4. Teach lockstat about FreeBSD sx locks.
Reporting of events for those locks completely mirrors
rw locks.

5. Report spin and block events before acquisition event.
This is behavior documented for the upstream, so it makes sense to stick
to it. Note that because of FreeBSD adaptive lock implementations
both the spin and block events may be reported for the same acquisition
while the upstream reports only one of them.

Differential Revision: https://reviews.freebsd.org/D2727
Reviewed by: markj
MFC after: 17 days
Relnotes: yes
Sponsored by: ClusterHQ


# fd07ddcf 13-Dec-2014 Dmitry Chagin <dchagin@FreeBSD.org>

Add _NEW flag to mtx(9), sx(9), rmlock(9) and rwlock(9).
A _NEW flag passed to _init_flags() to avoid check for double-init.

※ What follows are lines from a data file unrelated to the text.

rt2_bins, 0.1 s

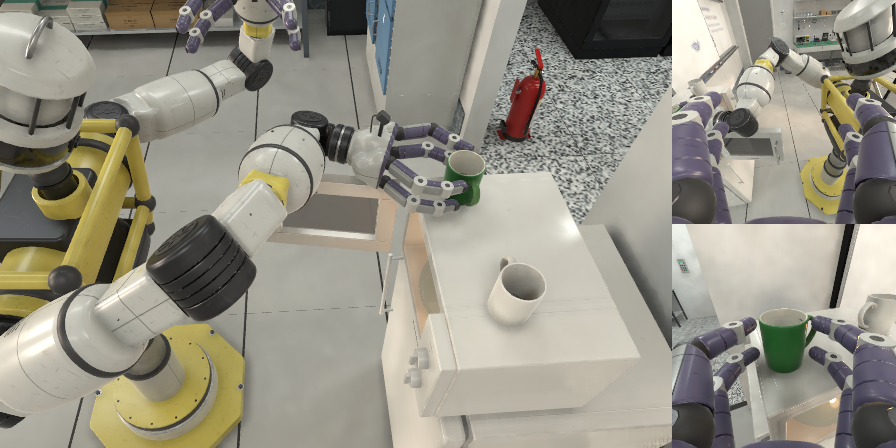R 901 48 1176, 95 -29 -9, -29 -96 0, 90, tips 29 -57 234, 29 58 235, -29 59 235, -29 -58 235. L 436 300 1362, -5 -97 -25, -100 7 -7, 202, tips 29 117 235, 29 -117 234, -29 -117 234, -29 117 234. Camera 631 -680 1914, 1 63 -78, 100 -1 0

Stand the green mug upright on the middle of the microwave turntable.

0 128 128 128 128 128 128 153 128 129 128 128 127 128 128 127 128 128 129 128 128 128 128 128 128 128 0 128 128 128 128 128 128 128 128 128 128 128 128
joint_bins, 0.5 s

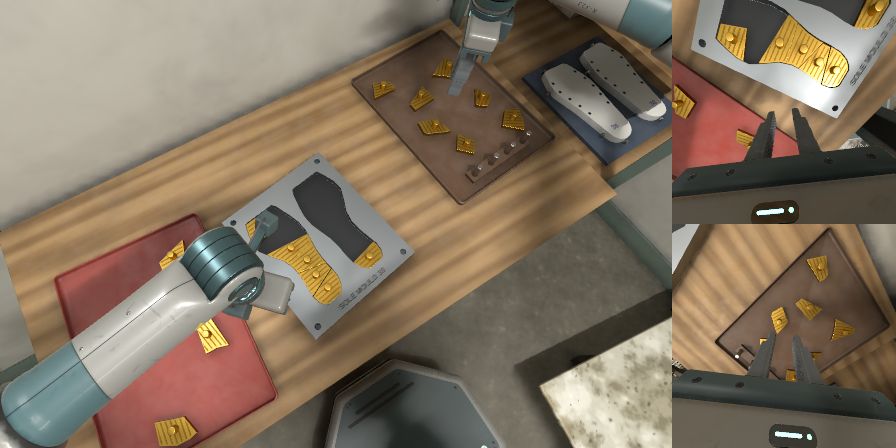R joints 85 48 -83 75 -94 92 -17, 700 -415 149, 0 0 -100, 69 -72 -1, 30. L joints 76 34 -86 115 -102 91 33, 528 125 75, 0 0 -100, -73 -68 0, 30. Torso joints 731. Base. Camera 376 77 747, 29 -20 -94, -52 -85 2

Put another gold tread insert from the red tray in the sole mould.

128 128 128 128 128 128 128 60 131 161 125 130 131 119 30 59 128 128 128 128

Differential Revision: https://reviews.freebsd.org/D1208
Reviewed by: jhb, wblock
MFC after: 1 Month


# 2cba8dd3 04-Nov-2014 John Baldwin <jhb@FreeBSD.org>

Add a new thread state "spinning" to schedgraph and add tracepoints at the
start and stop of spinning waits in lock primitives.


# 54366c0b 25-Nov-2013 Attilio Rao <attilio@FreeBSD.org>

- For kernel compiled only with KDTRACE_HOOKS and not any lock debugging
option, unbreak the lock tracing release semantic by embedding
calls to LOCKSTAT_PROFILE_RELEASE_LOCK() direclty in the inlined
version of the releasing functions for mutex, rwlock and sxlock.
Failing to do so skips the lockstat_probe_func invokation for
unlocking.
- As part of the LOCKSTAT support is inlined in mutex operation, for
kernel compiled without lock debugging options, potentially every
consumer must be compiled including opt_kdtrace.h.
Fix this by moving KDTRACE_HOOKS into opt_global.h and remove the
dependency by opt_kdtrace.h for all files, as now only KDTRACE_FRAMES
is linked there and it is only used as a compile-time stub [0].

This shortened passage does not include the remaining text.